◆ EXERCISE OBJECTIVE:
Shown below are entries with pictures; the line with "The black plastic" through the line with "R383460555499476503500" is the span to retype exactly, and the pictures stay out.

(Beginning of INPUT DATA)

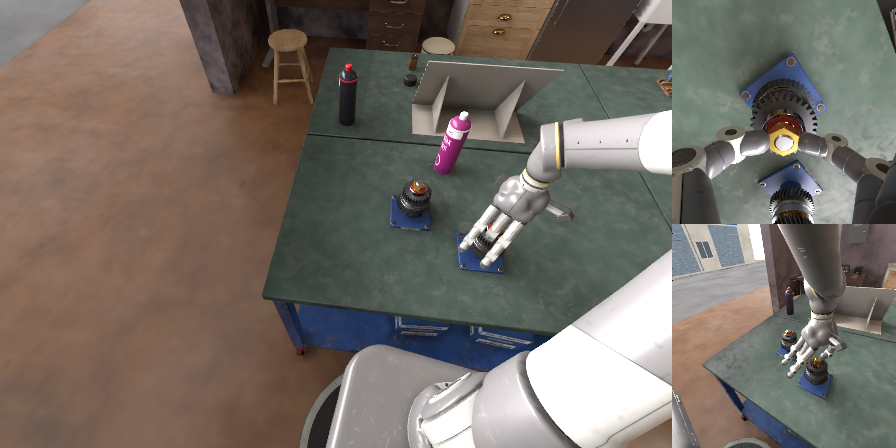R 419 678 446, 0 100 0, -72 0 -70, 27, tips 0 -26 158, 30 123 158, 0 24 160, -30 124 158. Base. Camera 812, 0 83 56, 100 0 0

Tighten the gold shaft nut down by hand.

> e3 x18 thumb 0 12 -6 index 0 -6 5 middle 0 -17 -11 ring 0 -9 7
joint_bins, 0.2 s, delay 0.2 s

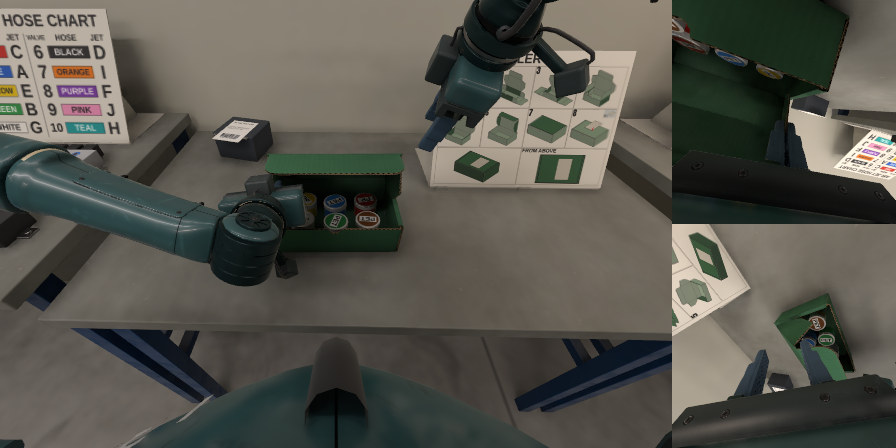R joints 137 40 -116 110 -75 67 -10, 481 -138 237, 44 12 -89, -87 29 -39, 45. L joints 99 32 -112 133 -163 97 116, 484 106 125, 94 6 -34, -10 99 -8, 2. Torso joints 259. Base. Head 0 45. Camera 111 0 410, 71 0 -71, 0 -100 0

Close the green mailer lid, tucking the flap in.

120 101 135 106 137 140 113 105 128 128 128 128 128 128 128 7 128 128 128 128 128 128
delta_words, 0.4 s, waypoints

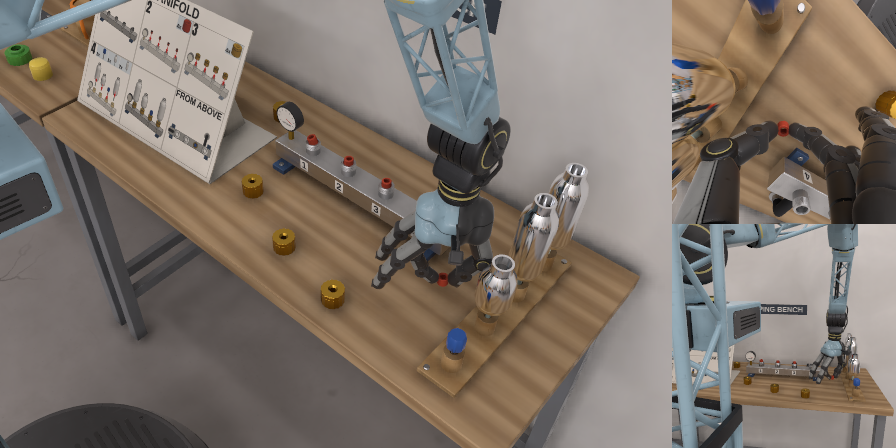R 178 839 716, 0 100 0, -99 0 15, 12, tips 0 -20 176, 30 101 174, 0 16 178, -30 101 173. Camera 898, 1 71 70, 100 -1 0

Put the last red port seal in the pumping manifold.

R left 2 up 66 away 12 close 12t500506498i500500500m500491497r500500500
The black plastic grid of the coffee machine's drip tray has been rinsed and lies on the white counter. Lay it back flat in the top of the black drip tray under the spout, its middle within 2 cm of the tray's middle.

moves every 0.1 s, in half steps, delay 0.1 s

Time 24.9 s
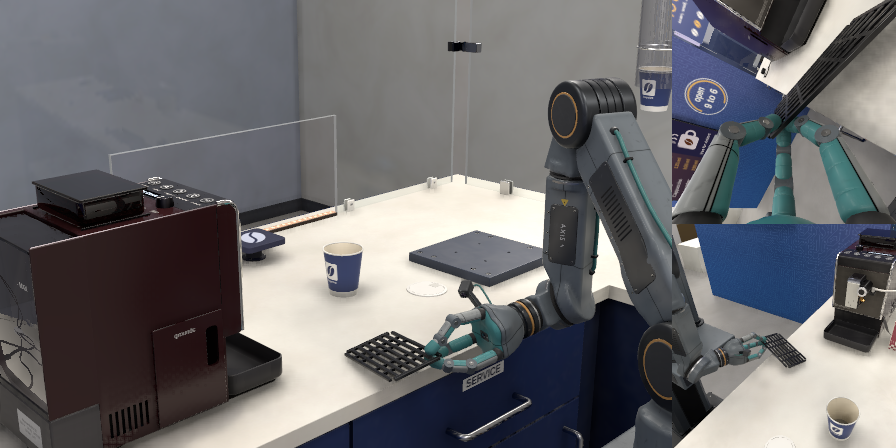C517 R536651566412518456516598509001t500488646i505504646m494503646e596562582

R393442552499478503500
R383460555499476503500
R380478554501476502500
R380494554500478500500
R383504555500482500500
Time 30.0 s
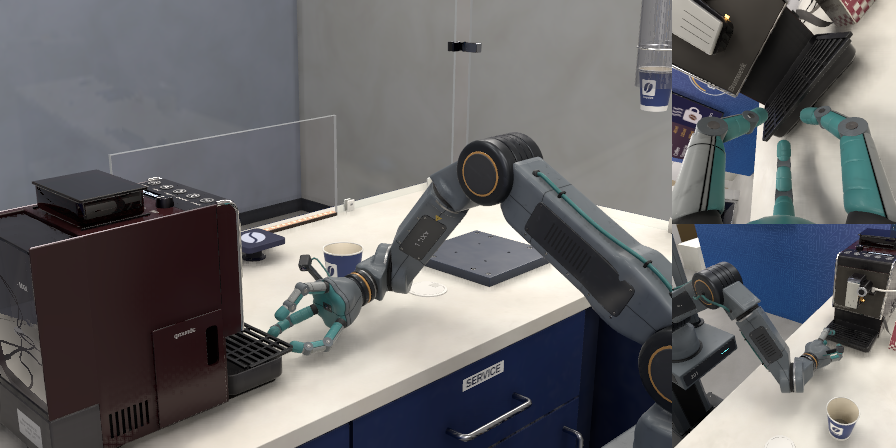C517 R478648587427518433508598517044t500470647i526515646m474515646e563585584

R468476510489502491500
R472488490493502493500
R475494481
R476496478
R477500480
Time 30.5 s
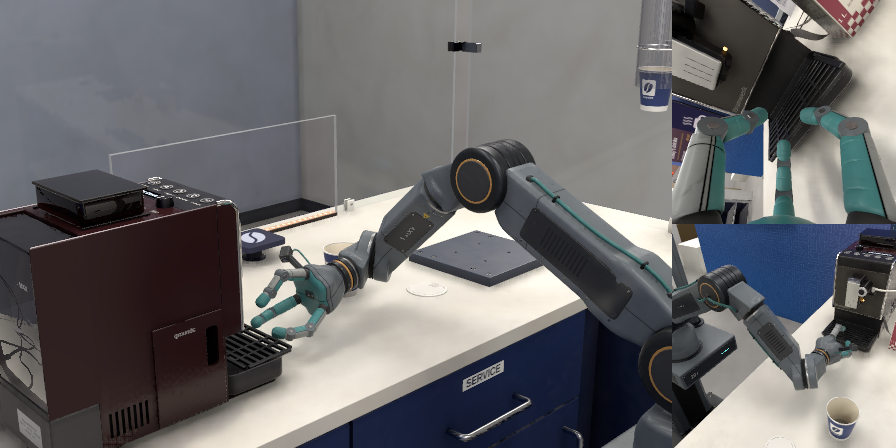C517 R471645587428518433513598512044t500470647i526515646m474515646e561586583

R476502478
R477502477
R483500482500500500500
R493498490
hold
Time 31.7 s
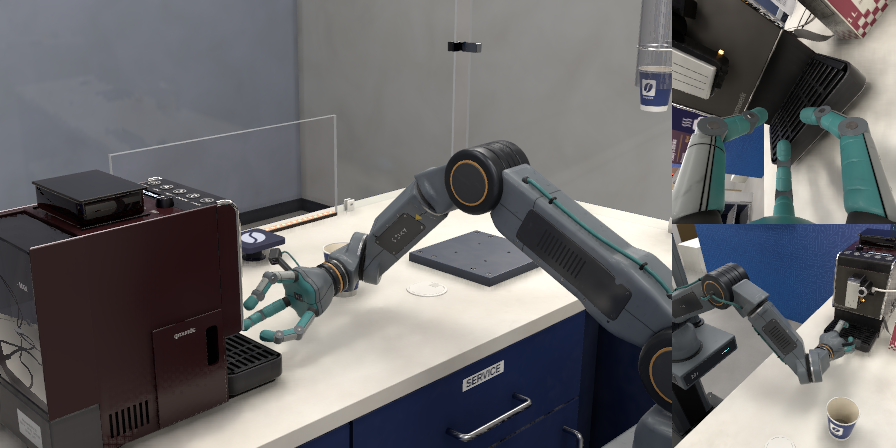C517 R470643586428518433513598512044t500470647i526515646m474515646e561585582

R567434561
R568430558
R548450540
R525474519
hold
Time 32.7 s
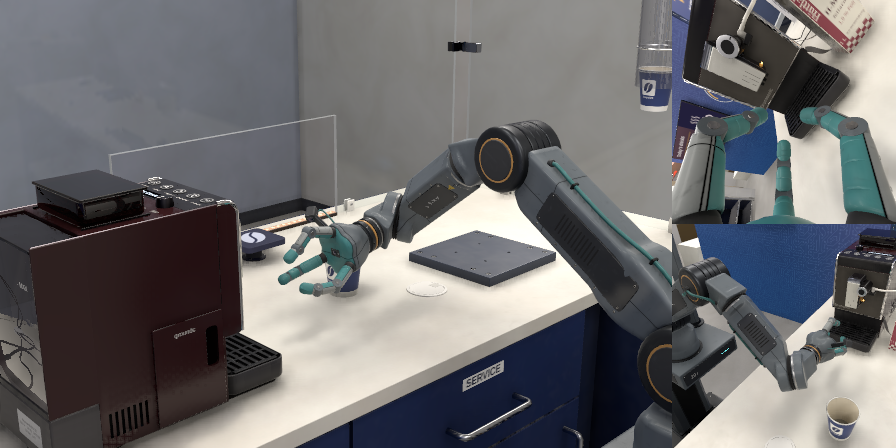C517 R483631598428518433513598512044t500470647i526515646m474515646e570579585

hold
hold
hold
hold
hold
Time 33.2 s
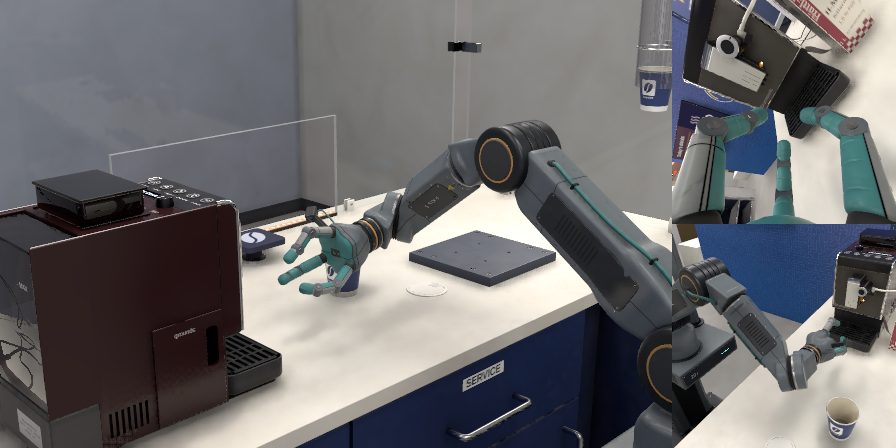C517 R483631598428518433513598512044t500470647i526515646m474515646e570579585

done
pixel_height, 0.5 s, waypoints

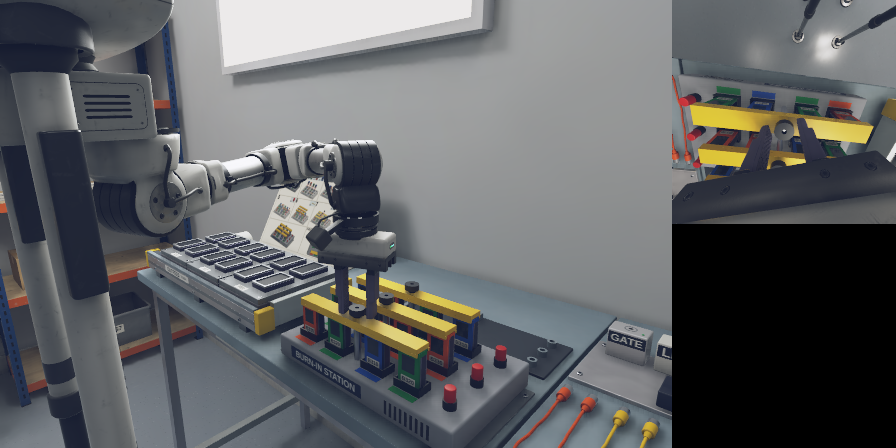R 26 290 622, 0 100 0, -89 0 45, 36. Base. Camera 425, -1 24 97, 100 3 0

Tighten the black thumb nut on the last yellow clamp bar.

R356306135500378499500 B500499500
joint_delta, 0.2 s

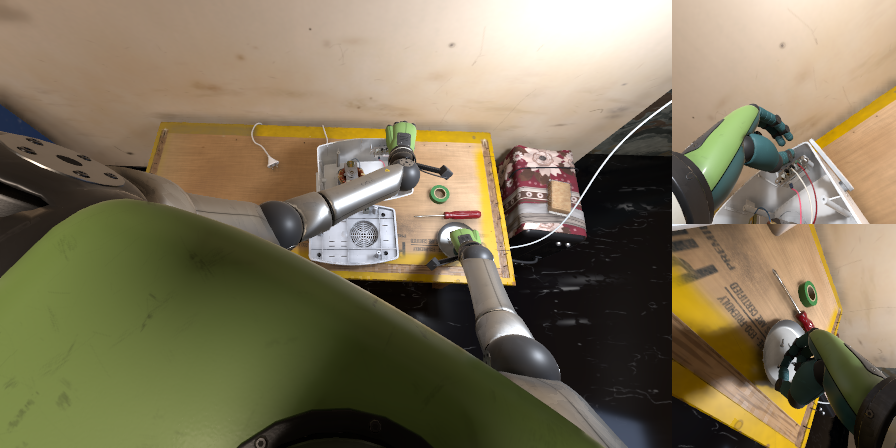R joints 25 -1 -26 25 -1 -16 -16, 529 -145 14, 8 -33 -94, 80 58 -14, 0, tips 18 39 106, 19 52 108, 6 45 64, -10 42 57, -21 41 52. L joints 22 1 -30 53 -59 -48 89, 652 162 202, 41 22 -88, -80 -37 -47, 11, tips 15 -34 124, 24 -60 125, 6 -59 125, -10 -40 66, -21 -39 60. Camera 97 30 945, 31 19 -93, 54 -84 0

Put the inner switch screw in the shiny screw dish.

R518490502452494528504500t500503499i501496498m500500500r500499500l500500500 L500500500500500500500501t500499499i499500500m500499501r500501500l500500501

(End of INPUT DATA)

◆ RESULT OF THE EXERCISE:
The black plastic grid of the coffee machine's drip tray has been rinsed and lies on the white counter. Lay it back flat in the top of the black drip tray under the spout, its middle within 2 cm of the tray's middle.

moves every 0.1 s, in half steps, delay 0.1 s

Time 24.9 s
C517 R536651566412518456516598509001t500488646i505504646m494503646e596562582

R393442552499478503500
R383460555499476503500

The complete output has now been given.